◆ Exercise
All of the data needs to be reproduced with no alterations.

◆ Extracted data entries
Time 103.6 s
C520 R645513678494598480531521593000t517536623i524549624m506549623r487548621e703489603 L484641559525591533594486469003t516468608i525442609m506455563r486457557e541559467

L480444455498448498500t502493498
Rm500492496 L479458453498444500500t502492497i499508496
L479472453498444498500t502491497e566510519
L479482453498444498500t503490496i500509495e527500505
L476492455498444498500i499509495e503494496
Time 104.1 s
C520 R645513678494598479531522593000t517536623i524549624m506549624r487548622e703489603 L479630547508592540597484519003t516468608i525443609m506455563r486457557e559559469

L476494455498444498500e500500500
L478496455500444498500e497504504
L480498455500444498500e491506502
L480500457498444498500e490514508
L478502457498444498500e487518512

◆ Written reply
Time 103.6 s
C520 R645513678494598480531521593000t517536623i524549624m506549623r487548621e703489603 L484641559525591533594486469003t516468608i525442609m506455563r486457557e541559467

L480444455498448498500t502493498
Rm500492496 L479458453498444500500t502492497i499508496
L479472453498444498500t502491497e566510519
L479482453498444498500t503490496i500509495e527500505
L476492455498444498500i499509495e503494496
Time 104.1 s
C520 R645513678494598479531522593000t517536623i524549624m506549624r487548622e703489603 L479630547508592540597484519003t516468608i525443609m506455563r486457557e559559469

L476494455498444498500e500500500
L478496455500444498500e497504504
L480498455500444498500e491506502
L480500457498444498500e490514508
L478502457498444498500e487518512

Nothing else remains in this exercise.